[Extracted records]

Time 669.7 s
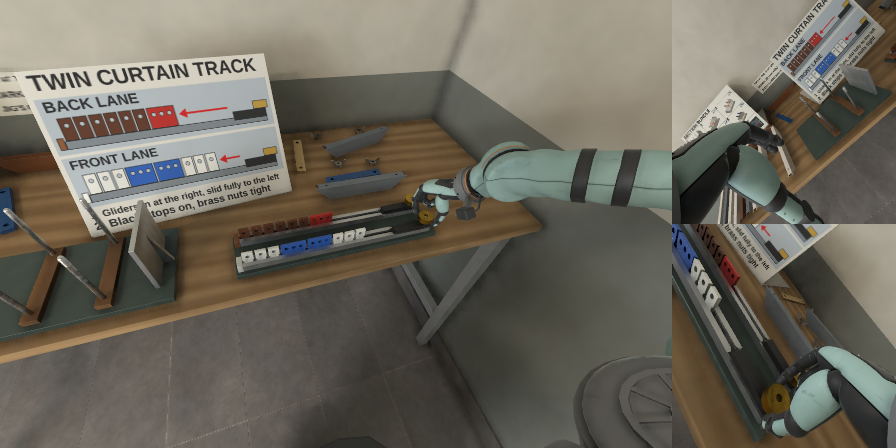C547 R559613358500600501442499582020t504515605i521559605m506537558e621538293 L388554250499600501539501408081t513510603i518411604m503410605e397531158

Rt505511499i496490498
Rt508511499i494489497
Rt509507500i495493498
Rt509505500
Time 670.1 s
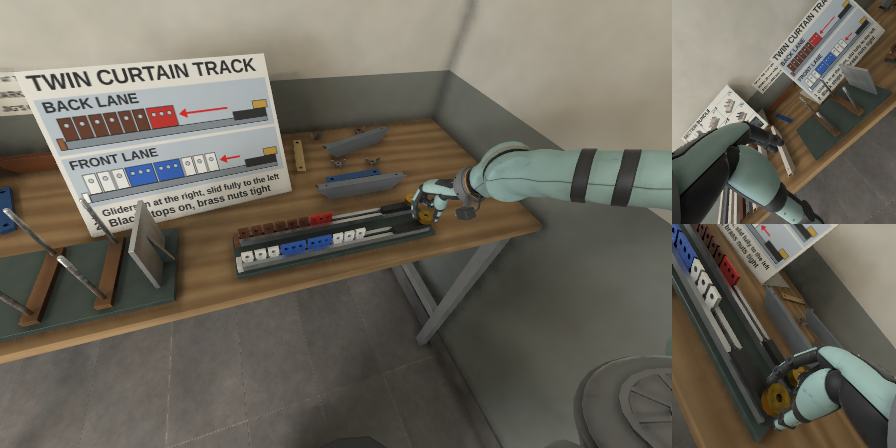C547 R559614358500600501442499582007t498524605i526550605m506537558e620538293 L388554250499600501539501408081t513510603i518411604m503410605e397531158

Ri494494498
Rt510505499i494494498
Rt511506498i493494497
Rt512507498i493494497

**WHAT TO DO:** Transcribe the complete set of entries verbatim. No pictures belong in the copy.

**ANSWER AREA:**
Time 669.7 s
C547 R559613358500600501442499582020t504515605i521559605m506537558e621538293 L388554250499600501539501408081t513510603i518411604m503410605e397531158

Rt505511499i496490498
Rt508511499i494489497
Rt509507500i495493498
Rt509505500
Time 670.1 s
C547 R559614358500600501442499582007t498524605i526550605m506537558e620538293 L388554250499600501539501408081t513510603i518411604m503410605e397531158

Ri494494498
Rt510505499i494494498
Rt511506498i493494497
Rt512507498i493494497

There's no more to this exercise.